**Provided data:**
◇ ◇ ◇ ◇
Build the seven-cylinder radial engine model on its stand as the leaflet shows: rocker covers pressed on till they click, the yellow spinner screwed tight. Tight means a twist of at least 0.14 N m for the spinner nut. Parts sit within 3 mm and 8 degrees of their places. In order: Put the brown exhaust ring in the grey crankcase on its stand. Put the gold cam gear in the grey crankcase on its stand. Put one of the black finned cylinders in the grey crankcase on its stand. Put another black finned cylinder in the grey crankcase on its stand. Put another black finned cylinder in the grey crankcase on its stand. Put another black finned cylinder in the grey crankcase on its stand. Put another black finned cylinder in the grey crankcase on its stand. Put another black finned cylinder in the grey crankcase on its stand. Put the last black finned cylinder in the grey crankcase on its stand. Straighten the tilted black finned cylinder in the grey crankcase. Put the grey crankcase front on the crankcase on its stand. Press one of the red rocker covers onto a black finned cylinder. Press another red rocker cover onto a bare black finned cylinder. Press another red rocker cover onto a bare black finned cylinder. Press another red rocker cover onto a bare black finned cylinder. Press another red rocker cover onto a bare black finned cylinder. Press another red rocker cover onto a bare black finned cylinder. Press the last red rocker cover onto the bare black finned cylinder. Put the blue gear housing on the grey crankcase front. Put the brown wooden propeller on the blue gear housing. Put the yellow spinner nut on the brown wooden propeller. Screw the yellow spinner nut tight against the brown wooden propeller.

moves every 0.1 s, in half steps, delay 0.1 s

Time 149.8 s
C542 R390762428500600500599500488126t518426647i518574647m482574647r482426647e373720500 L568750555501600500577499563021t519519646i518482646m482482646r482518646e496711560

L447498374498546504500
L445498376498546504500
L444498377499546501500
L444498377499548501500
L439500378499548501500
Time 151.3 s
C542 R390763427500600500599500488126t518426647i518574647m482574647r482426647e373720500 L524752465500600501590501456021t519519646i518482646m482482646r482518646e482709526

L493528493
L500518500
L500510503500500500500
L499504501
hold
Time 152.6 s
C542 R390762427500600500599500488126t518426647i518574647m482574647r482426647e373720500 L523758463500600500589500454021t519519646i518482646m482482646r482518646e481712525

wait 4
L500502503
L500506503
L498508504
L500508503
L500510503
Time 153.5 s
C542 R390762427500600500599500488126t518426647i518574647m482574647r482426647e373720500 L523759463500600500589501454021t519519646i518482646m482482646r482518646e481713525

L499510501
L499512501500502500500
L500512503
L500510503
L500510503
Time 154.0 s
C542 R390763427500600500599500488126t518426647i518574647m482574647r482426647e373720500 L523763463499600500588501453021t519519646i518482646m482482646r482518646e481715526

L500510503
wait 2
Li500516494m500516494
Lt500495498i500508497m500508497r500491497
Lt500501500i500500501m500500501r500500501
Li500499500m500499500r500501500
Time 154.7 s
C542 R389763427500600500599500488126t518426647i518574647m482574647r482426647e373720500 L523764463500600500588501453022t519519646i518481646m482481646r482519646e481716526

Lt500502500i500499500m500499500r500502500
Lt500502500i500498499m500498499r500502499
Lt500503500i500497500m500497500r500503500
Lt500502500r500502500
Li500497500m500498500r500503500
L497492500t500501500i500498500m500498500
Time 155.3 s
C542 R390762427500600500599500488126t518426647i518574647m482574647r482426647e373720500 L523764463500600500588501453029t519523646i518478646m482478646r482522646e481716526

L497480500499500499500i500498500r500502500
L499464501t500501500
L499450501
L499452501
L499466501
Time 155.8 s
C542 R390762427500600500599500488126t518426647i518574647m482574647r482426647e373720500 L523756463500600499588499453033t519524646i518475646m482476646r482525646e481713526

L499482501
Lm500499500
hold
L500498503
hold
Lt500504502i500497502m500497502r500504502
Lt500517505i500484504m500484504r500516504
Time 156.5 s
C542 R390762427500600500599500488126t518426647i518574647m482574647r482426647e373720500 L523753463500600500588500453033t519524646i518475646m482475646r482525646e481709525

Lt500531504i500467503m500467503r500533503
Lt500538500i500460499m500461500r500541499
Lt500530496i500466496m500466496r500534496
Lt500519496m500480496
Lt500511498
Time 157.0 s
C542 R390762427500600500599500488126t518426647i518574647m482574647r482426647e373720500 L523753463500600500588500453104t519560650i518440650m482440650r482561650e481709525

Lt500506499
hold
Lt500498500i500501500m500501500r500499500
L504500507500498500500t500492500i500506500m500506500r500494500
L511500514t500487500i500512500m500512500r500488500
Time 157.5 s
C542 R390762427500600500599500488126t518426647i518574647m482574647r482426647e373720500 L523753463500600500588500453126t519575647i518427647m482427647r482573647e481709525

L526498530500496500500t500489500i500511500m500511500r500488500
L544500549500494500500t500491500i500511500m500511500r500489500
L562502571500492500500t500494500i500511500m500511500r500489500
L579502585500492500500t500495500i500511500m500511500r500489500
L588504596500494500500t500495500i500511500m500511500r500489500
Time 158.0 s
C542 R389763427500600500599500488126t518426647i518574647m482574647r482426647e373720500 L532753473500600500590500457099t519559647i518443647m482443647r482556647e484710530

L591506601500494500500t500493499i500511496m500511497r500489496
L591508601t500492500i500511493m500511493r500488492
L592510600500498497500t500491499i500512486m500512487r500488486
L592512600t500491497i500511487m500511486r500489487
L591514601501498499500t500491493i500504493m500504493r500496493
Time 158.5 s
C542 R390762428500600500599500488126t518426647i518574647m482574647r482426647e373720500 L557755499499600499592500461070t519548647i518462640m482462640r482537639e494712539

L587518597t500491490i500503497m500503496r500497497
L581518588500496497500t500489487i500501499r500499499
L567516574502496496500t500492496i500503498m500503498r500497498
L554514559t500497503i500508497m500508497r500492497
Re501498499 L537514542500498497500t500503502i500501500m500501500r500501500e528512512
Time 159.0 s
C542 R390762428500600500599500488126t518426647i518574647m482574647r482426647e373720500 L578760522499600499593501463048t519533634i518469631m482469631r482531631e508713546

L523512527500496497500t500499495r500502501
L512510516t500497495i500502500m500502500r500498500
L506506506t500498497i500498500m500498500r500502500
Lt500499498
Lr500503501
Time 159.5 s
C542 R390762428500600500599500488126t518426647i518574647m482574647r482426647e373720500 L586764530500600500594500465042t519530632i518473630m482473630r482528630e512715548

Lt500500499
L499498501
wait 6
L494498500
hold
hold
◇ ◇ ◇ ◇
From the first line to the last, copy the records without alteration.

Build the seven-cylinder radial engine model on its stand as the leaflet shows: rocker covers pressed on till they click, the yellow spinner screwed tight. Tight means a twist of at least 0.14 N m for the spinner nut. Parts sit within 3 mm and 8 degrees of their places. In order: Put the brown exhaust ring in the grey crankcase on its stand. Put the gold cam gear in the grey crankcase on its stand. Put one of the black finned cylinders in the grey crankcase on its stand. Put another black finned cylinder in the grey crankcase on its stand. Put another black finned cylinder in the grey crankcase on its stand. Put another black finned cylinder in the grey crankcase on its stand. Put another black finned cylinder in the grey crankcase on its stand. Put another black finned cylinder in the grey crankcase on its stand. Put the last black finned cylinder in the grey crankcase on its stand. Straighten the tilted black finned cylinder in the grey crankcase. Put the grey crankcase front on the crankcase on its stand. Press one of the red rocker covers onto a black finned cylinder. Press another red rocker cover onto a bare black finned cylinder. Press another red rocker cover onto a bare black finned cylinder. Press another red rocker cover onto a bare black finned cylinder. Press another red rocker cover onto a bare black finned cylinder. Press another red rocker cover onto a bare black finned cylinder. Press the last red rocker cover onto the bare black finned cylinder. Put the blue gear housing on the grey crankcase front. Put the brown wooden propeller on the blue gear housing. Put the yellow spinner nut on the brown wooden propeller. Screw the yellow spinner nut tight against the brown wooden propeller.

moves every 0.1 s, in half steps, delay 0.1 s

Time 149.8 s
C542 R390762428500600500599500488126t518426647i518574647m482574647r482426647e373720500 L568750555501600500577499563021t519519646i518482646m482482646r482518646e496711560

L447498374498546504500
L445498376498546504500
L444498377499546501500
L444498377499548501500
L439500378499548501500
Time 151.3 s
C542 R390763427500600500599500488126t518426647i518574647m482574647r482426647e373720500 L524752465500600501590501456021t519519646i518482646m482482646r482518646e482709526

L493528493
L500518500
L500510503500500500500
L499504501
hold
Time 152.6 s
C542 R390762427500600500599500488126t518426647i518574647m482574647r482426647e373720500 L523758463500600500589500454021t519519646i518482646m482482646r482518646e481712525

wait 4
L500502503
L500506503
L498508504
L500508503
L500510503
Time 153.5 s
C542 R390762427500600500599500488126t518426647i518574647m482574647r482426647e373720500 L523759463500600500589501454021t519519646i518482646m482482646r482518646e481713525

L499510501
L499512501500502500500
L500512503
L500510503
L500510503
Time 154.0 s
C542 R390763427500600500599500488126t518426647i518574647m482574647r482426647e373720500 L523763463499600500588501453021t519519646i518482646m482482646r482518646e481715526

L500510503
wait 2
Li500516494m500516494
Lt500495498i500508497m500508497r500491497
Lt500501500i500500501m500500501r500500501
Li500499500m500499500r500501500
Time 154.7 s
C542 R389763427500600500599500488126t518426647i518574647m482574647r482426647e373720500 L523764463500600500588501453022t519519646i518481646m482481646r482519646e481716526

Lt500502500i500499500m500499500r500502500
Lt500502500i500498499m500498499r500502499
Lt500503500i500497500m500497500r500503500
Lt500502500r500502500
Li500497500m500498500r500503500
L497492500t500501500i500498500m500498500
Time 155.3 s
C542 R390762427500600500599500488126t518426647i518574647m482574647r482426647e373720500 L523764463500600500588501453029t519523646i518478646m482478646r482522646e481716526

L497480500499500499500i500498500r500502500
L499464501t500501500
L499450501
L499452501
L499466501
Time 155.8 s
C542 R390762427500600500599500488126t518426647i518574647m482574647r482426647e373720500 L523756463500600499588499453033t519524646i518475646m482476646r482525646e481713526

L499482501
Lm500499500
hold
L500498503
hold
Lt500504502i500497502m500497502r500504502
Lt500517505i500484504m500484504r500516504
Time 156.5 s
C542 R390762427500600500599500488126t518426647i518574647m482574647r482426647e373720500 L523753463500600500588500453033t519524646i518475646m482475646r482525646e481709525

Lt500531504i500467503m500467503r500533503
Lt500538500i500460499m500461500r500541499
Lt500530496i500466496m500466496r500534496
Lt500519496m500480496
Lt500511498
Time 157.0 s
C542 R390762427500600500599500488126t518426647i518574647m482574647r482426647e373720500 L523753463500600500588500453104t519560650i518440650m482440650r482561650e481709525

Lt500506499
hold
Lt500498500i500501500m500501500r500499500
L504500507500498500500t500492500i500506500m500506500r500494500
L511500514t500487500i500512500m500512500r500488500
Time 157.5 s
C542 R390762427500600500599500488126t518426647i518574647m482574647r482426647e373720500 L523753463500600500588500453126t519575647i518427647m482427647r482573647e481709525

L526498530500496500500t500489500i500511500m500511500r500488500
L544500549500494500500t500491500i500511500m500511500r500489500
L562502571500492500500t500494500i500511500m500511500r500489500
L579502585500492500500t500495500i500511500m500511500r500489500
L588504596500494500500t500495500i500511500m500511500r500489500
Time 158.0 s
C542 R389763427500600500599500488126t518426647i518574647m482574647r482426647e373720500 L532753473500600500590500457099t519559647i518443647m482443647r482556647e484710530

L591506601500494500500t500493499i500511496m500511497r500489496
L591508601t500492500i500511493m500511493r500488492
L592510600500498497500t500491499i500512486m500512487r500488486
L592512600t500491497i500511487m500511486r500489487
L591514601501498499500t500491493i500504493m500504493r500496493
Time 158.5 s
C542 R390762428500600500599500488126t518426647i518574647m482574647r482426647e373720500 L557755499499600499592500461070t519548647i518462640m482462640r482537639e494712539

L587518597t500491490i500503497m500503496r500497497
L581518588500496497500t500489487i500501499r500499499
L567516574502496496500t500492496i500503498m500503498r500497498
L554514559t500497503i500508497m500508497r500492497
Re501498499 L537514542500498497500t500503502i500501500m500501500r500501500e528512512
Time 159.0 s
C542 R390762428500600500599500488126t518426647i518574647m482574647r482426647e373720500 L578760522499600499593501463048t519533634i518469631m482469631r482531631e508713546

L523512527500496497500t500499495r500502501
L512510516t500497495i500502500m500502500r500498500
L506506506t500498497i500498500m500498500r500502500
Lt500499498
Lr500503501
Time 159.5 s
C542 R390762428500600500599500488126t518426647i518574647m482574647r482426647e373720500 L586764530500600500594500465042t519530632i518473630m482473630r482528630e512715548

Lt500500499
L499498501
wait 6
L494498500
hold
hold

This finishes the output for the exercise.